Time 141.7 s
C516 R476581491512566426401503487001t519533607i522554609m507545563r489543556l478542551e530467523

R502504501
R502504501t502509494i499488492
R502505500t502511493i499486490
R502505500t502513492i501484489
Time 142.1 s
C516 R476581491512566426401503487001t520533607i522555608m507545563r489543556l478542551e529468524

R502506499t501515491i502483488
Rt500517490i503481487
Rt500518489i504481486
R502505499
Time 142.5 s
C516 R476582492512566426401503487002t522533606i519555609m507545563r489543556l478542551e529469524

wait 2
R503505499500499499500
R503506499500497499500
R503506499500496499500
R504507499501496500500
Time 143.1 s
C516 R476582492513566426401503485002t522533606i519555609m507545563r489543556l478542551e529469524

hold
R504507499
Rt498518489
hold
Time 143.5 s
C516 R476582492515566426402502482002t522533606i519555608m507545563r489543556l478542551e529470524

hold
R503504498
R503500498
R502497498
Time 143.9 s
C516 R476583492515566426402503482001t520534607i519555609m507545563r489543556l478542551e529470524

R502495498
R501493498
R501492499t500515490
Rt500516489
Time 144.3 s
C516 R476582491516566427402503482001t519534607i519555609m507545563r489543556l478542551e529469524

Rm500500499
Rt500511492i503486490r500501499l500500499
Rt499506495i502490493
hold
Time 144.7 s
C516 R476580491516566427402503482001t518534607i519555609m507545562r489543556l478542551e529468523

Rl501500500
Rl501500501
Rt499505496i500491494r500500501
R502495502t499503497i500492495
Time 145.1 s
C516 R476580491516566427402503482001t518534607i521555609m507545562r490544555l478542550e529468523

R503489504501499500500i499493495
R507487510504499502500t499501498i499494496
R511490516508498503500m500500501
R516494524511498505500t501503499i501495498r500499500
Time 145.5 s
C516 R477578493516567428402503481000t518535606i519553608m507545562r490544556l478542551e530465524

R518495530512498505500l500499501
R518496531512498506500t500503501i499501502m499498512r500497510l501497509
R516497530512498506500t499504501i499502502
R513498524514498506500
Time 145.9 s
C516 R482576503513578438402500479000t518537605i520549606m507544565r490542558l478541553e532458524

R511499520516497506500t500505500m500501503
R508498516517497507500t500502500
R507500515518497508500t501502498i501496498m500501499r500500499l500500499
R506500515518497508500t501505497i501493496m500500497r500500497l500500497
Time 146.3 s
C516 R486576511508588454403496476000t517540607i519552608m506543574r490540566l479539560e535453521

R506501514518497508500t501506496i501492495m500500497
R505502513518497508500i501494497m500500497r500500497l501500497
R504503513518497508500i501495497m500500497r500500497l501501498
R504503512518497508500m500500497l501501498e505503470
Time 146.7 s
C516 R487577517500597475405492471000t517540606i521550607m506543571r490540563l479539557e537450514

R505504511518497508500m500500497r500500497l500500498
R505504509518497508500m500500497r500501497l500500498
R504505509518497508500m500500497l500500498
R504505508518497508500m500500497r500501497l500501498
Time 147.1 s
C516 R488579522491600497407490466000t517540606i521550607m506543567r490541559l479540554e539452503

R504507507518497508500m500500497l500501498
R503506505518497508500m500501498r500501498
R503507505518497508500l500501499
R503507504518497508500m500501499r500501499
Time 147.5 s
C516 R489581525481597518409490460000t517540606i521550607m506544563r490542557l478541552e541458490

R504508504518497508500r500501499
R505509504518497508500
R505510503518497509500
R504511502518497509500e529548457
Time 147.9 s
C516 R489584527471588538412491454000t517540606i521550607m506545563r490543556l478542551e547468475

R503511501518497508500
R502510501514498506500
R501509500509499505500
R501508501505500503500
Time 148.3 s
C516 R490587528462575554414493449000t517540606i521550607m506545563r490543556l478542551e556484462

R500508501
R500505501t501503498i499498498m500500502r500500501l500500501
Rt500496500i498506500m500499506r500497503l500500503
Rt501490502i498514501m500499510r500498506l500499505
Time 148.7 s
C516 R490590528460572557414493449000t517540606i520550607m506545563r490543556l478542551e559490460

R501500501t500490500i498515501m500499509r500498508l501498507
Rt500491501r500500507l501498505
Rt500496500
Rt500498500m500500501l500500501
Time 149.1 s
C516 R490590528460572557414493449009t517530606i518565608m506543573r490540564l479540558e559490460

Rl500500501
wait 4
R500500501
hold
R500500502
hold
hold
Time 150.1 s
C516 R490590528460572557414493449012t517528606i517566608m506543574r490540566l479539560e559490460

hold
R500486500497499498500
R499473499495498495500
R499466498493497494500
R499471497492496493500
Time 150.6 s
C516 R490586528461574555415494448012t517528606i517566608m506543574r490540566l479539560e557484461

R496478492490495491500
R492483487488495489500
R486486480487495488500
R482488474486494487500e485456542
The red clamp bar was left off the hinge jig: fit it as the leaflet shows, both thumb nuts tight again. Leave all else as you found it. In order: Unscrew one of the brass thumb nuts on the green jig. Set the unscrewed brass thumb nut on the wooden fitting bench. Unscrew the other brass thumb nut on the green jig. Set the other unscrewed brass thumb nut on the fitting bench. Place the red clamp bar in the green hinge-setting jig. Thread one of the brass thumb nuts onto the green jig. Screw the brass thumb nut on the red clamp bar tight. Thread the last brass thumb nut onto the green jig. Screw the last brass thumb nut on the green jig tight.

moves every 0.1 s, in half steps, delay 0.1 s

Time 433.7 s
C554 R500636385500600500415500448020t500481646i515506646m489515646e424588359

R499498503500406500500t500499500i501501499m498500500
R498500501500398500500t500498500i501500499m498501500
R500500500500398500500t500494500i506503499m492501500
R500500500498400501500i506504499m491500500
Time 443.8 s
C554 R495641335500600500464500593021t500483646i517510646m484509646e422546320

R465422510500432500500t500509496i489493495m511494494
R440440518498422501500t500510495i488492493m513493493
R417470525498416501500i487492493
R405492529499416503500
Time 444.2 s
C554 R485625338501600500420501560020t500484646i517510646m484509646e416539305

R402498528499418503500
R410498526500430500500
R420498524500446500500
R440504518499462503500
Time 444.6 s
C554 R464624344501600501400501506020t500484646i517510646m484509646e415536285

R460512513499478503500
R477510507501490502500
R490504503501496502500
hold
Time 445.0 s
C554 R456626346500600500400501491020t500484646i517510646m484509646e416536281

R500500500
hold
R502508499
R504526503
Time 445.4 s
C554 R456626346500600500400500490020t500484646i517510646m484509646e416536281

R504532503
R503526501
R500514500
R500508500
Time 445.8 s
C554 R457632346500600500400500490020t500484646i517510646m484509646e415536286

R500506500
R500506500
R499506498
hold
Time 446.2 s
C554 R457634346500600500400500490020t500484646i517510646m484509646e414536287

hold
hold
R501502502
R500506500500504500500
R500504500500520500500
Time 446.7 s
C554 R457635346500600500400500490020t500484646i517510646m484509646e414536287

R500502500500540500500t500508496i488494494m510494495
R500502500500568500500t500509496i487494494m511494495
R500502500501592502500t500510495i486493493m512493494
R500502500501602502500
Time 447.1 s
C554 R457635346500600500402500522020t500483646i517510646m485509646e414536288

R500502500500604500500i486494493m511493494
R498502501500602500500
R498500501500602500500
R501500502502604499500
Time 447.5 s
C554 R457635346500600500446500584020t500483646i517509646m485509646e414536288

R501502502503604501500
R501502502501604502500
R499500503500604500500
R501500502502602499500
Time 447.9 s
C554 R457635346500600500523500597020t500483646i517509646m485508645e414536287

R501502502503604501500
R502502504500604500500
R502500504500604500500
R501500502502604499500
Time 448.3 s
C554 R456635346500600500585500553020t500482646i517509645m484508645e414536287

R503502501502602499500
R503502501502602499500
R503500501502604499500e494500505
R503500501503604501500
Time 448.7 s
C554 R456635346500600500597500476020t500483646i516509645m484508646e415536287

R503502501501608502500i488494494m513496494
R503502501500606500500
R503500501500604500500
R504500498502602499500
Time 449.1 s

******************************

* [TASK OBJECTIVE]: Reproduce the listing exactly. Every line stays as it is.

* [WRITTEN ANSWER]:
Time 141.7 s
C516 R476581491512566426401503487001t519533607i522554609m507545563r489543556l478542551e530467523

R502504501
R502504501t502509494i499488492
R502505500t502511493i499486490
R502505500t502513492i501484489
Time 142.1 s
C516 R476581491512566426401503487001t520533607i522555608m507545563r489543556l478542551e529468524

R502506499t501515491i502483488
Rt500517490i503481487
Rt500518489i504481486
R502505499
Time 142.5 s
C516 R476582492512566426401503487002t522533606i519555609m507545563r489543556l478542551e529469524

wait 2
R503505499500499499500
R503506499500497499500
R503506499500496499500
R504507499501496500500
Time 143.1 s
C516 R476582492513566426401503485002t522533606i519555609m507545563r489543556l478542551e529469524

hold
R504507499
Rt498518489
hold
Time 143.5 s
C516 R476582492515566426402502482002t522533606i519555608m507545563r489543556l478542551e529470524

hold
R503504498
R503500498
R502497498
Time 143.9 s
C516 R476583492515566426402503482001t520534607i519555609m507545563r489543556l478542551e529470524

R502495498
R501493498
R501492499t500515490
Rt500516489
Time 144.3 s
C516 R476582491516566427402503482001t519534607i519555609m507545563r489543556l478542551e529469524

Rm500500499
Rt500511492i503486490r500501499l500500499
Rt499506495i502490493
hold
Time 144.7 s
C516 R476580491516566427402503482001t518534607i519555609m507545562r489543556l478542551e529468523

Rl501500500
Rl501500501
Rt499505496i500491494r500500501
R502495502t499503497i500492495
Time 145.1 s
C516 R476580491516566427402503482001t518534607i521555609m507545562r490544555l478542550e529468523

R503489504501499500500i499493495
R507487510504499502500t499501498i499494496
R511490516508498503500m500500501
R516494524511498505500t501503499i501495498r500499500
Time 145.5 s
C516 R477578493516567428402503481000t518535606i519553608m507545562r490544556l478542551e530465524

R518495530512498505500l500499501
R518496531512498506500t500503501i499501502m499498512r500497510l501497509
R516497530512498506500t499504501i499502502
R513498524514498506500
Time 145.9 s
C516 R482576503513578438402500479000t518537605i520549606m507544565r490542558l478541553e532458524

R511499520516497506500t500505500m500501503
R508498516517497507500t500502500
R507500515518497508500t501502498i501496498m500501499r500500499l500500499
R506500515518497508500t501505497i501493496m500500497r500500497l500500497
Time 146.3 s
C516 R486576511508588454403496476000t517540607i519552608m506543574r490540566l479539560e535453521

R506501514518497508500t501506496i501492495m500500497
R505502513518497508500i501494497m500500497r500500497l501500497
R504503513518497508500i501495497m500500497r500500497l501501498
R504503512518497508500m500500497l501501498e505503470
Time 146.7 s
C516 R487577517500597475405492471000t517540606i521550607m506543571r490540563l479539557e537450514

R505504511518497508500m500500497r500500497l500500498
R505504509518497508500m500500497r500501497l500500498
R504505509518497508500m500500497l500500498
R504505508518497508500m500500497r500501497l500501498
Time 147.1 s
C516 R488579522491600497407490466000t517540606i521550607m506543567r490541559l479540554e539452503

R504507507518497508500m500500497l500501498
R503506505518497508500m500501498r500501498
R503507505518497508500l500501499
R503507504518497508500m500501499r500501499
Time 147.5 s
C516 R489581525481597518409490460000t517540606i521550607m506544563r490542557l478541552e541458490

R504508504518497508500r500501499
R505509504518497508500
R505510503518497509500
R504511502518497509500e529548457
Time 147.9 s
C516 R489584527471588538412491454000t517540606i521550607m506545563r490543556l478542551e547468475

R503511501518497508500
R502510501514498506500
R501509500509499505500
R501508501505500503500
Time 148.3 s
C516 R490587528462575554414493449000t517540606i521550607m506545563r490543556l478542551e556484462

R500508501
R500505501t501503498i499498498m500500502r500500501l500500501
Rt500496500i498506500m500499506r500497503l500500503
Rt501490502i498514501m500499510r500498506l500499505
Time 148.7 s
C516 R490590528460572557414493449000t517540606i520550607m506545563r490543556l478542551e559490460

R501500501t500490500i498515501m500499509r500498508l501498507
Rt500491501r500500507l501498505
Rt500496500
Rt500498500m500500501l500500501
Time 149.1 s
C516 R490590528460572557414493449009t517530606i518565608m506543573r490540564l479540558e559490460

Rl500500501
wait 4
R500500501
hold
R500500502
hold
hold
Time 150.1 s
C516 R490590528460572557414493449012t517528606i517566608m506543574r490540566l479539560e559490460

hold
R500486500497499498500
R499473499495498495500
R499466498493497494500
R499471497492496493500
Time 150.6 s
C516 R490586528461574555415494448012t517528606i517566608m506543574r490540566l479539560e557484461

R496478492490495491500
R492483487488495489500
R486486480487495488500
R482488474486494487500e485456542
The red clamp bar was left off the hinge jig: fit it as the leaflet shows, both thumb nuts tight again. Leave all else as you found it. In order: Unscrew one of the brass thumb nuts on the green jig. Set the unscrewed brass thumb nut on the wooden fitting bench. Unscrew the other brass thumb nut on the green jig. Set the other unscrewed brass thumb nut on the fitting bench. Place the red clamp bar in the green hinge-setting jig. Thread one of the brass thumb nuts onto the green jig. Screw the brass thumb nut on the red clamp bar tight. Thread the last brass thumb nut onto the green jig. Screw the last brass thumb nut on the green jig tight.

moves every 0.1 s, in half steps, delay 0.1 s

Time 433.7 s
C554 R500636385500600500415500448020t500481646i515506646m489515646e424588359

R499498503500406500500t500499500i501501499m498500500
R498500501500398500500t500498500i501500499m498501500
R500500500500398500500t500494500i506503499m492501500
R500500500498400501500i506504499m491500500
Time 443.8 s
C554 R495641335500600500464500593021t500483646i517510646m484509646e422546320

R465422510500432500500t500509496i489493495m511494494
R440440518498422501500t500510495i488492493m513493493
R417470525498416501500i487492493
R405492529499416503500
Time 444.2 s
C554 R485625338501600500420501560020t500484646i517510646m484509646e416539305

R402498528499418503500
R410498526500430500500
R420498524500446500500
R440504518499462503500
Time 444.6 s
C554 R464624344501600501400501506020t500484646i517510646m484509646e415536285

R460512513499478503500
R477510507501490502500
R490504503501496502500
hold
Time 445.0 s
C554 R456626346500600500400501491020t500484646i517510646m484509646e416536281

R500500500
hold
R502508499
R504526503
Time 445.4 s
C554 R456626346500600500400500490020t500484646i517510646m484509646e416536281

R504532503
R503526501
R500514500
R500508500
Time 445.8 s
C554 R457632346500600500400500490020t500484646i517510646m484509646e415536286

R500506500
R500506500
R499506498
hold
Time 446.2 s
C554 R457634346500600500400500490020t500484646i517510646m484509646e414536287

hold
hold
R501502502
R500506500500504500500
R500504500500520500500
Time 446.7 s
C554 R457635346500600500400500490020t500484646i517510646m484509646e414536287

R500502500500540500500t500508496i488494494m510494495
R500502500500568500500t500509496i487494494m511494495
R500502500501592502500t500510495i486493493m512493494
R500502500501602502500
Time 447.1 s
C554 R457635346500600500402500522020t500483646i517510646m485509646e414536288

R500502500500604500500i486494493m511493494
R498502501500602500500
R498500501500602500500
R501500502502604499500
Time 447.5 s
C554 R457635346500600500446500584020t500483646i517509646m485509646e414536288

R501502502503604501500
R501502502501604502500
R499500503500604500500
R501500502502602499500
Time 447.9 s
C554 R457635346500600500523500597020t500483646i517509646m485508645e414536287

R501502502503604501500
R502502504500604500500
R502500504500604500500
R501500502502604499500
Time 448.3 s
C554 R456635346500600500585500553020t500482646i517509645m484508645e414536287

R503502501502602499500
R503502501502602499500
R503500501502604499500e494500505
R503500501503604501500
Time 448.7 s
C554 R456635346500600500597500476020t500483646i516509645m484508646e415536287

R503502501501608502500i488494494m513496494
R503502501500606500500
R503500501500604500500
R504500498502602499500
Time 449.1 s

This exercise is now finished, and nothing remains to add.